Sunday 29 March 2020

NextBASIC - How to display a sprite (ZX Spectrum Next quick and easy guide)

You've just got your Next. You don't want to read through the large, very technical manual to get to the juicy bits...you just want to get right in there and put a hardware sprite on the screen. Here's how:

Preprep 

++SKIP THIS IF YOU KNOW HOW TO CREATE A DIRECTORY OR DON'T CARE++

First, go into the browser and make a new directory by pushing 'K'.

Name it binthis because I doubt you'll want to keep this test permanently.

Go into NextBASIC

type CD "binthis"

CD means 'Change Directory" and this is to make sure we save everything in here to keep things tidy.

Draw your sprite


in NextBASIC type: .spredit mysprite.spr

.spredit invokes the sprite editor.
mysprite.spr is the filename of your sprites (this doesn't actually create the file until you save it from the sprite editor.

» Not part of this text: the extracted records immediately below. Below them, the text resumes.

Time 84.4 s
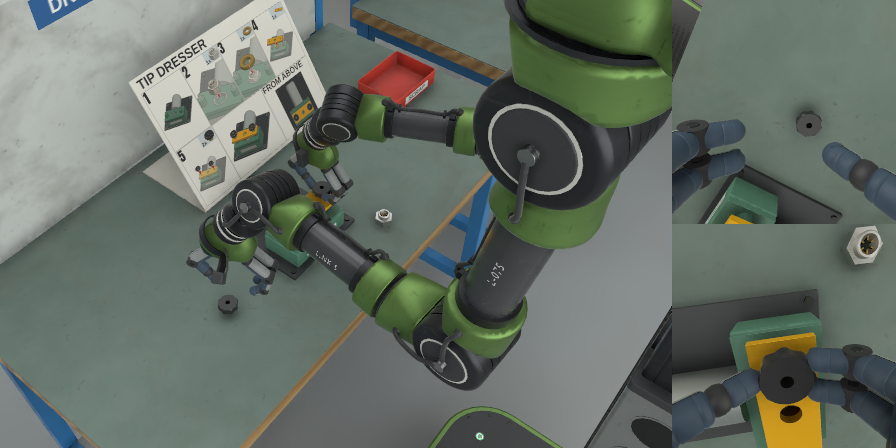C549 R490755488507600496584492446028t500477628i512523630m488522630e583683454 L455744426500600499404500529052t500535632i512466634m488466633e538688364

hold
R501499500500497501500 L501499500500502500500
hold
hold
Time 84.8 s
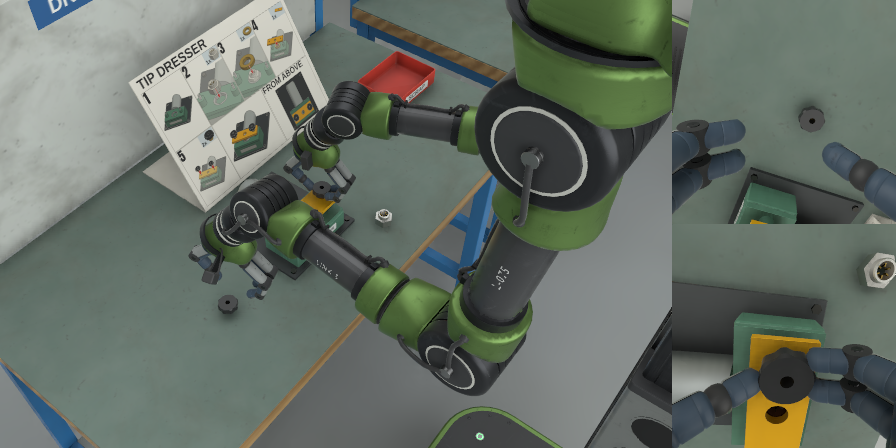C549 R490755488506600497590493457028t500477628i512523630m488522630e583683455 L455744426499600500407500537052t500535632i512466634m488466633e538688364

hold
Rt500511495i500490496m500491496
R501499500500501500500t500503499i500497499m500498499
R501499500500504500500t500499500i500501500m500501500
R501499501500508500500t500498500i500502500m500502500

Also, don't put the name in quotes or it won't save).

The editor loads. Feel free to scribble over the top of the first sprite, or if you just want to get on with things, just hit Shift-S to save.

Exit the editor with Symbol Shift and Space.

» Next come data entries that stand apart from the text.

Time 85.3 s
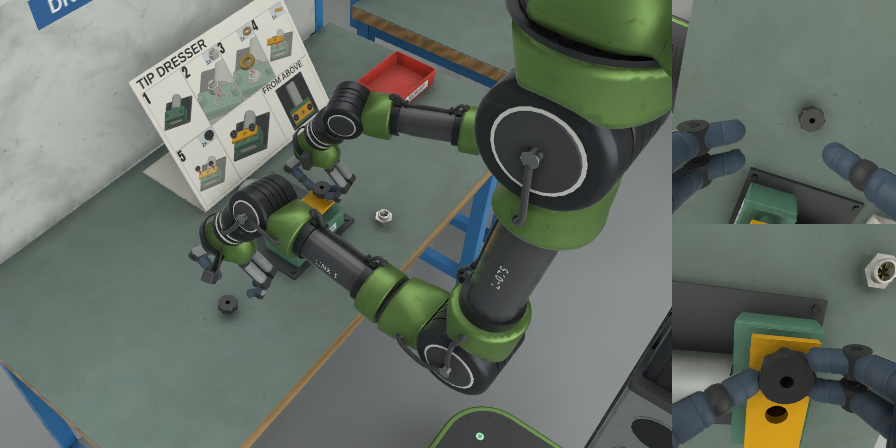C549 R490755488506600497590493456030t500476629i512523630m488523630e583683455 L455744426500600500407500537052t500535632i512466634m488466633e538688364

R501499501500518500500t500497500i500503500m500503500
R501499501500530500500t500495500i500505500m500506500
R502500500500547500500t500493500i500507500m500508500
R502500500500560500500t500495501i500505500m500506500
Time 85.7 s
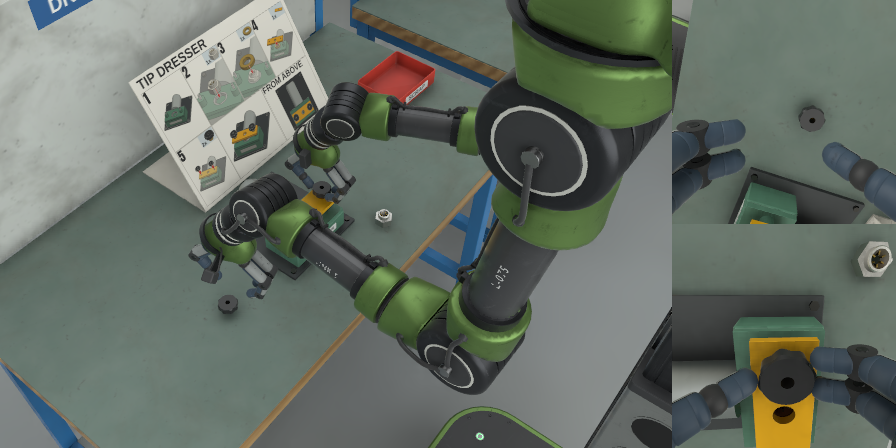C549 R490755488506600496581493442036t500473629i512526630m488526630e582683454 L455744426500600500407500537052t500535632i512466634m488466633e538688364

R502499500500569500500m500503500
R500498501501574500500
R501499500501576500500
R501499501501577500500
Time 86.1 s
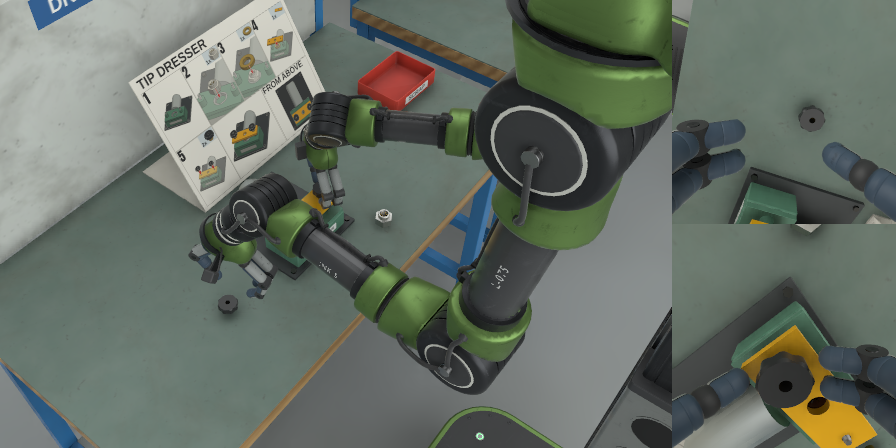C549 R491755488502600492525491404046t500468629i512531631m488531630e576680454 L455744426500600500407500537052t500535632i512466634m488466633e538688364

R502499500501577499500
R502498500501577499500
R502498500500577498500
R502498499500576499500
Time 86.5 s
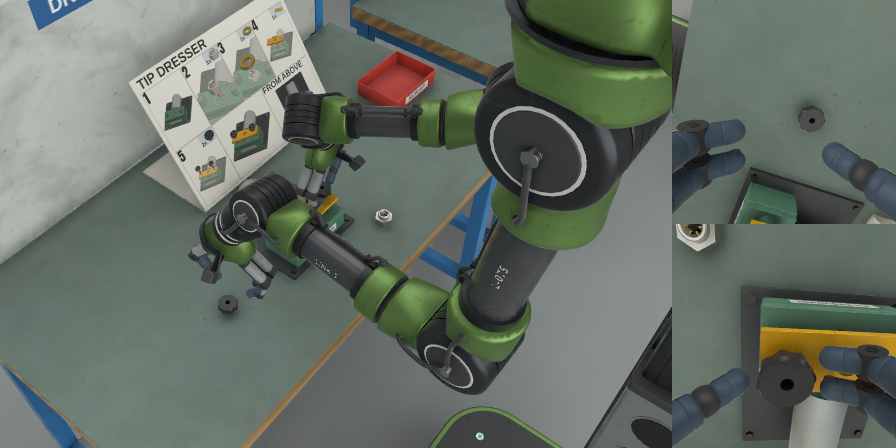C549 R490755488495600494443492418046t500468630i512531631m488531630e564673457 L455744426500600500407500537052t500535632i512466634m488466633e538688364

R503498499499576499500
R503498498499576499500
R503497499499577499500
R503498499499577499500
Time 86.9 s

Displaying the Sprite in NextBASIC


Here's the meat of it.

10 BANK NEW spritey

This tells the Spectrum to reserve a bank in memory to load your sprite data into. "spritey" is just a variable name created with this command.

20 LOAD "mysprite.spr" BANK spritey,0,256

OK so this loads the sprite file into a memory bank. In this case, the one called spritey.
The 0 is the where in the bank it loads the data - in this case 0 loads into the start of the bank.
The 256 is and amount of data to load. Each 16x16 sprite is 256 bytes. If you want to load in more than 1 sprite, just multiple the number by 256. We are loading just one.

30 SPRITE BANK spritey

This tells the Next to use the data in bank spritey for sprites.

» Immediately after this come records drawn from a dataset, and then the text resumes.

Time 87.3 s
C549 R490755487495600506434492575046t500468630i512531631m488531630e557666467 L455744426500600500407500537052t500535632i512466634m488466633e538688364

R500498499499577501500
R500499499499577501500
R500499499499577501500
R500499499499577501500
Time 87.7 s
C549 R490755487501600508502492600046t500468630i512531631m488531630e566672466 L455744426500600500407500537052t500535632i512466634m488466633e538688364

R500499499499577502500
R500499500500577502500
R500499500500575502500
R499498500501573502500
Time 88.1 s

40 SPRITE CLEAR: SPRITE PRINT 1

This clears the screen of any sprites that might be there from other programs, then it sets all sprites to visible. Setting the value to 0 makes all sprites invisible.

50 SPRITE 0,80,80,0,1

This is the command to draw a sprite onto the screen. The variables are:
0 (The number of the sprite...this is an identifier and has no bearing on what graphic is used)
80,80 (The x,y position of the sprite on screen)
0 (The image/frame/pattern to use. This corresponds to the actual graphic data you saved in the sprite editor. We loaded one image. Images always start at 0. If we loaded 4 sprites, this number could be 0-3)
1 (This makes sure the sprite is visible)

RUN the program.

That's it, simple as that.

Feel free to save this example with SAVE "spritetest.bas" (use .bas as an easy identifier for basic programs).

Also feel free to go back into the browser and erase the whole folder with 'E'.


*Note. It's good practice to have the command BANK spritey CLEAR at an exit point in your program, otherwise if you keep running it, the Next will keep allocating new areas and you'll get at Out of Memory error.